= National Party (Belize) =

Political party in Belize

The National Party of Belize (NP) was a political party established mainly to fight the anti-colonialist movement propagated by the People's United Party (PUP). It had only minimal success and was eventually deregistered.

The Party was established on August 21, 1951 and dissolved on June 26, 1958.

== Leaders ==
- President: W.H. Courtenay
- Vice President: Herbert Fuller
- Secretary: E.O.B. Barrow
- Chairman: Lionel Francis

== Objectives ==
- to secure and extend the liberties, project the interests and develop the national life and prosperity of the people of Belize by all constitutional means;
- work for the political, economic, social and cultural progress of the country;
- develop the political life of the citizenry by shaping public opinion in party meetings and literature;
- identify and support suitable members for elections;
- secure the development of a planned policy for social and economic future of Belize.

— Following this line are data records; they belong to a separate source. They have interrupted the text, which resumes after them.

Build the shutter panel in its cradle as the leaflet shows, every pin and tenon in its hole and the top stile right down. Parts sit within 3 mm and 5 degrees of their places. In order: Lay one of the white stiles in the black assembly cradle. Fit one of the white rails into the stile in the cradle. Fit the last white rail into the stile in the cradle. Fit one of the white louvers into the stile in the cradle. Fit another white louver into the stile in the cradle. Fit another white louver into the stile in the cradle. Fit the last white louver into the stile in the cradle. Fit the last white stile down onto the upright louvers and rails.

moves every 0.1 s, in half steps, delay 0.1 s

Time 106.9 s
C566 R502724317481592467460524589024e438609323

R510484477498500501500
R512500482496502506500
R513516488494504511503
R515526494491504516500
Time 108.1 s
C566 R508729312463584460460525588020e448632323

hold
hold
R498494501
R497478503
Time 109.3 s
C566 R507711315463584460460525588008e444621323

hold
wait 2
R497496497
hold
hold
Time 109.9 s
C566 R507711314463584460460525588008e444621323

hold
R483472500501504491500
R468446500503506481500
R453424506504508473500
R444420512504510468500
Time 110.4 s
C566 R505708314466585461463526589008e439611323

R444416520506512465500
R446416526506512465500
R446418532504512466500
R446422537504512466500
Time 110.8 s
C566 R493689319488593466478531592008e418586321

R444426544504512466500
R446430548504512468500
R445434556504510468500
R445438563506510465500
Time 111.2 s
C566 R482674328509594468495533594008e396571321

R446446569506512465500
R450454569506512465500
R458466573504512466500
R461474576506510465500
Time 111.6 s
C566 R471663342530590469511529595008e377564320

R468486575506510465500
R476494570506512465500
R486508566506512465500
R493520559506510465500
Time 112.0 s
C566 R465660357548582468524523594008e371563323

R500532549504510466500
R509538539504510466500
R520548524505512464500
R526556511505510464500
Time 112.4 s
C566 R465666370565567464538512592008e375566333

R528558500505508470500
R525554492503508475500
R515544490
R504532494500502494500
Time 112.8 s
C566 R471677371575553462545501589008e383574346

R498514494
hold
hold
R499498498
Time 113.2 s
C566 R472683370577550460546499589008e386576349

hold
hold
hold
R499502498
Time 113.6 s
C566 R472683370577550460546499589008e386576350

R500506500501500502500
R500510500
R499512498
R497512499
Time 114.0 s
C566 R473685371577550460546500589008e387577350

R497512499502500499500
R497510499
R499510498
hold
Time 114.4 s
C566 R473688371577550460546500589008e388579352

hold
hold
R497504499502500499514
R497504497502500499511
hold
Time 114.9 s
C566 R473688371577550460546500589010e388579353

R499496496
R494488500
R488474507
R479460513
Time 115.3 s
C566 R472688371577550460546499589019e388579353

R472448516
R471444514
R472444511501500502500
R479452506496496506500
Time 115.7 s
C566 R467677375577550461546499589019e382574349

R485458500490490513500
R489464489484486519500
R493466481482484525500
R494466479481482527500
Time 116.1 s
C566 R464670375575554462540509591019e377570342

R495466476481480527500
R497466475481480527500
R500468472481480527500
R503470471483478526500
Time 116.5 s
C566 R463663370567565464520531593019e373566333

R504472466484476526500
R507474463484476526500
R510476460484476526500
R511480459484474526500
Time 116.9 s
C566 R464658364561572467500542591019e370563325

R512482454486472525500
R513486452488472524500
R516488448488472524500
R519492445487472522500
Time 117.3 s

Despite these ideals, the party more often acted against any change, because it consisted of persons who were against the type of radical development proposed by the People's United Party (which was formed a year earlier).

== Record in elections ==
- 1952 City Council election: Herbert Fuller named president after two attempts to elect a president failed.
- 1954 General Election: Fielded seven candidates for nine seats; Toledo's Charles Westby elected.
- 1956 City Council election: Fuller and Floss Cassasola elected from slate.
- 1957 General Election: no persons elected.

== Reception by Belizeans ==
Generally, most Belizeans felt that the National Party was hastily put together and offered no real constructive opposition to the PUP, who themselves were going through internal turmoil and had been co-opted by the British. NP members came from among the elite merchants, colonial supporters and members of the colonial apparatus who were against change and this hamstrung the Party in its attempts to gain favor with the Belizean people.

The Party was terminated by resolution at a meeting of June 26, 1958. It merged with the Honduran Independence Party (HIP) a few days later to form the National Independence Party (Belize) (NIP).